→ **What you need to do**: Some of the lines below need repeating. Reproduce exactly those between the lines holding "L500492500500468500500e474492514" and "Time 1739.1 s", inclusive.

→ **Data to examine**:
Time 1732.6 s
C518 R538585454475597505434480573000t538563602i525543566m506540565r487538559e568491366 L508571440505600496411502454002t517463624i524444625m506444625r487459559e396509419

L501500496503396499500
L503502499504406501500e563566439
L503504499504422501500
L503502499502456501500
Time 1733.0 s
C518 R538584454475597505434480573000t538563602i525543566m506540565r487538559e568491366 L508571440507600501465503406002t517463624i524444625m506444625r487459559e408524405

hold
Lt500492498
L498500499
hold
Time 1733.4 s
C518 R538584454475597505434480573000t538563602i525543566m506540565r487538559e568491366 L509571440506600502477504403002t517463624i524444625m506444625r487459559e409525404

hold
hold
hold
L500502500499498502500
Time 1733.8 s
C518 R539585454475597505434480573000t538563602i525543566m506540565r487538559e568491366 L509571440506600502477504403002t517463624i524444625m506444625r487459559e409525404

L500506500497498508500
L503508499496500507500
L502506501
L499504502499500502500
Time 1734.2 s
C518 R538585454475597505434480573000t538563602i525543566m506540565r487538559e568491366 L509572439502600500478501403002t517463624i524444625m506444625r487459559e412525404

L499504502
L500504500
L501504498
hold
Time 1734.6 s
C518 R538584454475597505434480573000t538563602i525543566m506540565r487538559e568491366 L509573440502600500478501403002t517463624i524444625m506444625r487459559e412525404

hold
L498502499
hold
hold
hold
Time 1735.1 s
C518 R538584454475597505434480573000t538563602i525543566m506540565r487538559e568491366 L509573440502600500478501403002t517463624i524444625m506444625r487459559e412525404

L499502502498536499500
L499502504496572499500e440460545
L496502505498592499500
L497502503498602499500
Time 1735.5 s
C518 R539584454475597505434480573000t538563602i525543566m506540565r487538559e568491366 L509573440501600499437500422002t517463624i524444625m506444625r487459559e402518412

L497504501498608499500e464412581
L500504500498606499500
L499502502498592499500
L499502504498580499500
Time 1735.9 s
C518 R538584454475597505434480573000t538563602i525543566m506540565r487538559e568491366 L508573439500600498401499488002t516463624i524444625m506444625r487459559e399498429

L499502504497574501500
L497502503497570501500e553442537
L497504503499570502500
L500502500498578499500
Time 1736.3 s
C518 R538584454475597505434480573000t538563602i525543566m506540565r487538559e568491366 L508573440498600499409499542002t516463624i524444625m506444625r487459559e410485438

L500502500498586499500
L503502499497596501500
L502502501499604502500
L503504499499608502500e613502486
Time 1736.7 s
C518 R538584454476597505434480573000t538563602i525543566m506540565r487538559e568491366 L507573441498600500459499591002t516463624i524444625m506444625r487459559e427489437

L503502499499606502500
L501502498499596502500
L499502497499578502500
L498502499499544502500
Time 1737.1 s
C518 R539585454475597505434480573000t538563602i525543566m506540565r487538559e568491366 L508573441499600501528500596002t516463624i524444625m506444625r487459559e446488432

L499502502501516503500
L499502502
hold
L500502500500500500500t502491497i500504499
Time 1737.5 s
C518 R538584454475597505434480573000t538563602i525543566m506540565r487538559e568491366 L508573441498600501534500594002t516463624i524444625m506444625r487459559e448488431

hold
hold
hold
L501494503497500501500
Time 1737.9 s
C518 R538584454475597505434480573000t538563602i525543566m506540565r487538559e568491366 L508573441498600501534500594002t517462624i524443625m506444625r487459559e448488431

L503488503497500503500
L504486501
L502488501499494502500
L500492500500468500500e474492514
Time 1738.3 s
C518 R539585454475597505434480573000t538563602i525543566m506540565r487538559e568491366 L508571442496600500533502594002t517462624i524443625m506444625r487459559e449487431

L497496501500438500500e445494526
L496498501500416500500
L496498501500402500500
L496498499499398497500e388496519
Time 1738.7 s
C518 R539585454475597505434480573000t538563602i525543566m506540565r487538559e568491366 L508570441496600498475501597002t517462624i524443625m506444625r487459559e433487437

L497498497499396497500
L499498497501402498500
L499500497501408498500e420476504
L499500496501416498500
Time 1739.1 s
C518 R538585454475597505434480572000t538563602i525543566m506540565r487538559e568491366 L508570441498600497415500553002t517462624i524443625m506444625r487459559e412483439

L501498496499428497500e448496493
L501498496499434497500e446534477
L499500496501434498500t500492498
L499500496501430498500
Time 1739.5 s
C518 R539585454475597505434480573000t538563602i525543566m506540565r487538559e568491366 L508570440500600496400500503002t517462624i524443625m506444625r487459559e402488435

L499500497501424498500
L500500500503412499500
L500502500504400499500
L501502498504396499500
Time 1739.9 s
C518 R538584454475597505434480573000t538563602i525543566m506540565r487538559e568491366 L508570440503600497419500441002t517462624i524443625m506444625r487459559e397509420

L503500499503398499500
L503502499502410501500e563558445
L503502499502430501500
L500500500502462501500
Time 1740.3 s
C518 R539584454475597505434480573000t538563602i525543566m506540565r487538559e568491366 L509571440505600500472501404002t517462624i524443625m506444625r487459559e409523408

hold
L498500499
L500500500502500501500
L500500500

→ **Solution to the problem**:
L500492500500468500500e474492514
Time 1738.3 s
C518 R539585454475597505434480573000t538563602i525543566m506540565r487538559e568491366 L508571442496600500533502594002t517462624i524443625m506444625r487459559e449487431

L497496501500438500500e445494526
L496498501500416500500
L496498501500402500500
L496498499499398497500e388496519
Time 1738.7 s
C518 R539585454475597505434480573000t538563602i525543566m506540565r487538559e568491366 L508570441496600498475501597002t517462624i524443625m506444625r487459559e433487437

L497498497499396497500
L499498497501402498500
L499500497501408498500e420476504
L499500496501416498500
Time 1739.1 s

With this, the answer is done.